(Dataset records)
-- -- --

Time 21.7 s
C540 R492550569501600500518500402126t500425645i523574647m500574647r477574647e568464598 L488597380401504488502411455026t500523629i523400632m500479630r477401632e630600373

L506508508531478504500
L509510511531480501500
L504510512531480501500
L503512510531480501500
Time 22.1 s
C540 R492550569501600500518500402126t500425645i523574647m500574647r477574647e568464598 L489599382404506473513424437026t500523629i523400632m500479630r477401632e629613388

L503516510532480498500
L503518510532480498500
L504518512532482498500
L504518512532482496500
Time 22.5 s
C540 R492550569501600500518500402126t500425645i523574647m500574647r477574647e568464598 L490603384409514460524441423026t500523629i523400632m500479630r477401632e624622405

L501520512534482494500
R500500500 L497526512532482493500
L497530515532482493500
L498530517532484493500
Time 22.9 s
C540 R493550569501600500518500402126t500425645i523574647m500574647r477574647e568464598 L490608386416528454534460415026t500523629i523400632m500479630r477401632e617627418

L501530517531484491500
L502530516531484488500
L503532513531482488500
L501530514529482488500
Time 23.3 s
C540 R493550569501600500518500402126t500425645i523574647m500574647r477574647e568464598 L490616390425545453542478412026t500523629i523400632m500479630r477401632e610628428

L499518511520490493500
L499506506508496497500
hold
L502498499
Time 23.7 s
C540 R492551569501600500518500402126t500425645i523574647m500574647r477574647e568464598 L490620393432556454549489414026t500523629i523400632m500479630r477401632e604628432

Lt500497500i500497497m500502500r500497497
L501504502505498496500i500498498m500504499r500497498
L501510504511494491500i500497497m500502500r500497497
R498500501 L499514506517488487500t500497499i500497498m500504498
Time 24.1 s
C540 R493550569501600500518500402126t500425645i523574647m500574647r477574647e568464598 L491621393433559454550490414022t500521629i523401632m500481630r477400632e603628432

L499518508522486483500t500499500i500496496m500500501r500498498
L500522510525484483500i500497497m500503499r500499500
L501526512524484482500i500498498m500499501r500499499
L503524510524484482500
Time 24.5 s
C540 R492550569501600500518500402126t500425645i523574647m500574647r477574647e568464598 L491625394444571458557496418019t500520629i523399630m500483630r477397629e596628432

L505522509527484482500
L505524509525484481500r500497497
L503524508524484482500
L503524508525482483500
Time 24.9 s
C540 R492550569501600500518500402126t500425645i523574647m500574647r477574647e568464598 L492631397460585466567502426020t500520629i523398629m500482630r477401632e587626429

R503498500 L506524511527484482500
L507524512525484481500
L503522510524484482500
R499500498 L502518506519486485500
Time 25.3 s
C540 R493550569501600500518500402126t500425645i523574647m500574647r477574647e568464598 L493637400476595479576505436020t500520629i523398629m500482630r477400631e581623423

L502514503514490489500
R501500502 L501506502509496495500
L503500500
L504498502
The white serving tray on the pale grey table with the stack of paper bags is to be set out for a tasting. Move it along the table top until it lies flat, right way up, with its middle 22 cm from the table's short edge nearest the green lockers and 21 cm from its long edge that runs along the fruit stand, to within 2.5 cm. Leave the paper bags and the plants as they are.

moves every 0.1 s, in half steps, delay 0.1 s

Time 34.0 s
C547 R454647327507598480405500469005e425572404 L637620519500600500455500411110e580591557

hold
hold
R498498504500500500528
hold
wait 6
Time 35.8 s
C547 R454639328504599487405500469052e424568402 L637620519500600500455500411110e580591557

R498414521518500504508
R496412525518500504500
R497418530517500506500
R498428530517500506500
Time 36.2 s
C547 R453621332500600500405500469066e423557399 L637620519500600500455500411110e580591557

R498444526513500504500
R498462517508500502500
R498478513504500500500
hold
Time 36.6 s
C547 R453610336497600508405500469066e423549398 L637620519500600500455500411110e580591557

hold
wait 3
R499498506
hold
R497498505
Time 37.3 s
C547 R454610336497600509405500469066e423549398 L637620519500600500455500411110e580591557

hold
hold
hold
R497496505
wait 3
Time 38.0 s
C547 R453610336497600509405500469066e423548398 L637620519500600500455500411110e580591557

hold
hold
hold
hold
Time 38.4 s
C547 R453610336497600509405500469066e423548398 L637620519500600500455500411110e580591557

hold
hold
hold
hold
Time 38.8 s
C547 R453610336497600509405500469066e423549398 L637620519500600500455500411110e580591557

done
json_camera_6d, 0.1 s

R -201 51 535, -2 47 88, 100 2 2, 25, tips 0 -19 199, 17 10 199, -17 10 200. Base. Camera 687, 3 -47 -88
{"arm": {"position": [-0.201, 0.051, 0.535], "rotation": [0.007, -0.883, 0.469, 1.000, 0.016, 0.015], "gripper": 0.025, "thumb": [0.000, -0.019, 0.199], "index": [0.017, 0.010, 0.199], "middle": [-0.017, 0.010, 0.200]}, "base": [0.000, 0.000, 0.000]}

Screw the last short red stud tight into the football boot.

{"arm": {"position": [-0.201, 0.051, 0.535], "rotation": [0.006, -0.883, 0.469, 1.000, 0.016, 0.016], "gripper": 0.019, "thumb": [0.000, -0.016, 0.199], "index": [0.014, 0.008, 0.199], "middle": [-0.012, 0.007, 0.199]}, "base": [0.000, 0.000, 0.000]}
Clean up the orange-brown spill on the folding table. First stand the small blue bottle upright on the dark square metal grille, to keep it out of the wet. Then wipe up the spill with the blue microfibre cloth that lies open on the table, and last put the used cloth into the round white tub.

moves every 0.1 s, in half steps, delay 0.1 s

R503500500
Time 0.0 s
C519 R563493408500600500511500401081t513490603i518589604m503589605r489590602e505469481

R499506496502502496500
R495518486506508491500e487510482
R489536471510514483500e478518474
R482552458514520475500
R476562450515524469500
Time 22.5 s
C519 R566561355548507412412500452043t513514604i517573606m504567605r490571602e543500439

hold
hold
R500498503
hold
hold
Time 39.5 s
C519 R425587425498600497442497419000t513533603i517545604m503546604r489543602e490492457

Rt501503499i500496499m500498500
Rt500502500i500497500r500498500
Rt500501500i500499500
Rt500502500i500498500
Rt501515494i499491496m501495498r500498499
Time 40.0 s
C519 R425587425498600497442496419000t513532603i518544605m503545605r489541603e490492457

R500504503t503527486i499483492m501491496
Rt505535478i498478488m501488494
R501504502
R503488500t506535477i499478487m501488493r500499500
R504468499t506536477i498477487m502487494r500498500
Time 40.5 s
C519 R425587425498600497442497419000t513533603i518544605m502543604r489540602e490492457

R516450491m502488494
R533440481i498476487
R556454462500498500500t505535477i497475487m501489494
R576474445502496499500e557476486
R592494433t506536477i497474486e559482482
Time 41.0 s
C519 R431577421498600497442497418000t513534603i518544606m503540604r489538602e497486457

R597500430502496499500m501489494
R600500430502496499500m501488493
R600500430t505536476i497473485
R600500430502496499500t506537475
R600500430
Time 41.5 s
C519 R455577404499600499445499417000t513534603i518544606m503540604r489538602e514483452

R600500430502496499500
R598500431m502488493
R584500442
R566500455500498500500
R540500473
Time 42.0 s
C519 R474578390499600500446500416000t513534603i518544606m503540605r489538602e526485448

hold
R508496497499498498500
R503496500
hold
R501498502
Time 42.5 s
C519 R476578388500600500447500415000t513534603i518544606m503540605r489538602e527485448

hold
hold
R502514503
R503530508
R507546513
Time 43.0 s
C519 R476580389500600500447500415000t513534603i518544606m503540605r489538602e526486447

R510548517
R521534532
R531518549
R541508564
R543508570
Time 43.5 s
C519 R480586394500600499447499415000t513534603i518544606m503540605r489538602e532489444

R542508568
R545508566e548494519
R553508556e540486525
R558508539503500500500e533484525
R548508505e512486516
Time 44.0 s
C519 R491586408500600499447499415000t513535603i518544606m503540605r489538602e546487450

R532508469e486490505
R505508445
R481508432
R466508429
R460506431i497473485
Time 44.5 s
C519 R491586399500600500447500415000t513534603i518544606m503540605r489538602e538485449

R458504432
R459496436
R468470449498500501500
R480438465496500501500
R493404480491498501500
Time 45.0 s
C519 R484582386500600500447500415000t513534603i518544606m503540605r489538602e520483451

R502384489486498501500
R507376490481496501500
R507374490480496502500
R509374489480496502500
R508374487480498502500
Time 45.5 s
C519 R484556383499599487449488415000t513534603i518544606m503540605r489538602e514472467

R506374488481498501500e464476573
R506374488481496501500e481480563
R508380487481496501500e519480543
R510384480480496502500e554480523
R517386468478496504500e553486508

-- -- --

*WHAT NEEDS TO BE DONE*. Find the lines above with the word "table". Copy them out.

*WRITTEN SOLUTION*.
The white serving tray on the pale grey table with the stack of paper bags is to be set out for a tasting. Move it along the table top until it lies flat, right way up, with its middle 22 cm from the table's short edge nearest the green lockers and 21 cm from its long edge that runs along the fruit stand, to within 2.5 cm. Leave the paper bags and the plants as they are.
Clean up the orange-brown spill on the folding table. First stand the small blue bottle upright on the dark square metal grille, to keep it out of the wet. Then wipe up the spill with the blue microfibre cloth that lies open on the table, and last put the used cloth into the round white tub.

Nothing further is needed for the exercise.